Friday, February 10, 2017

"That Part was True" by Deborah McKinlay

I picked this up at the library because the title intrigued me, the back said it was semi-epistolary, and I felt like reading something set in the modern world, as I've been reading a lot of fantasy and historical fiction lately.  I gobbled this book up in one day, as it was a quick read, albeit not quite what I was expecting.

I expected it to be a sort of cheery story of people becoming friends by exchanging letters about food and books, based on the cover blurbs and the inside of the dust jacket.  And that was basically true -- it was about a novelist named Jack and a reader named Eve who strike up a friendship by writing letters and emails to each other about food, books, and bits of their lives.

But it was not cheery.

In fact, most of the book was downright depressing.  It perfectly suited the sort of grey and deflated mood I had the day I read it, which is probably why I read it so quickly.  On a sunny, warm, joyful day like today, I would probably have groaned and tossed it aside.  Funny how mood dictates my reading sometimes.

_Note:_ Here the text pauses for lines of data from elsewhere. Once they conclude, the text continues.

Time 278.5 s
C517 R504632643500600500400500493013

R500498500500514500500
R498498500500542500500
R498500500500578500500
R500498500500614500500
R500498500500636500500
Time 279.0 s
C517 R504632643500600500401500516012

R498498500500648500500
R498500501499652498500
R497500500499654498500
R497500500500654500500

Anyway!  Jack is recently divorced and having a mid-life crisis.  Eve is long-ago divorced, and her daughter is getting married, and she's coming to grips with the fact that she has been suffering from panic attacks for years.  And I think what depressed me the most about this book was how hopeless these characters were.  Sure, it ends "happily," but at the same time... what makes us think that these two characters will be any more successful at finding happiness with each other as they were at finding happiness with the other people they were with at earlier times?  There's a sense of aimlessness to their lives that reminded me of how Ecclesiastes tells us that the things of this life are meaningless, just "grasping for the wind."  There is no mention of God in this book, no saving faith in the lives of these characters, and without that, they are hollow, searching, and ultimately empty.  What saddens me is that there are so many real people in this world who are living exactly this way.  Hopeless, confused, empty... and damned.  Not just lacking purpose in this life, but facing an eternity without God, whether they realize it or not.

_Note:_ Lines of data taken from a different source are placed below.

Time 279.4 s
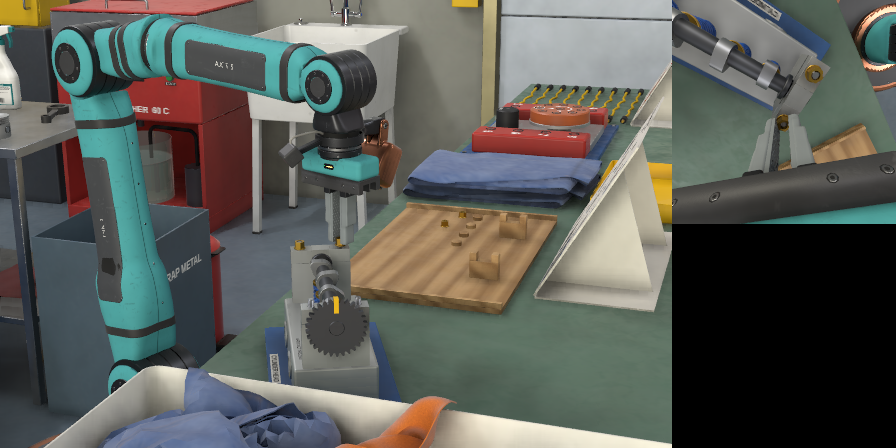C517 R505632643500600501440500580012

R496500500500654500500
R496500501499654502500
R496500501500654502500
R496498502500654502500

In the end, this book makes me want to go evangelize.  Spread the good news that God knows exactly what you're going through, he knows that sin is the root of all your problems, and he has a solution for you:  the suffering and death of his son, Jesus, which gives life and hope to all who believe.  Without that faith, everything in this life really is meaningless.

If This was a Movie, I Would Rate It:  R for sexual content and some language.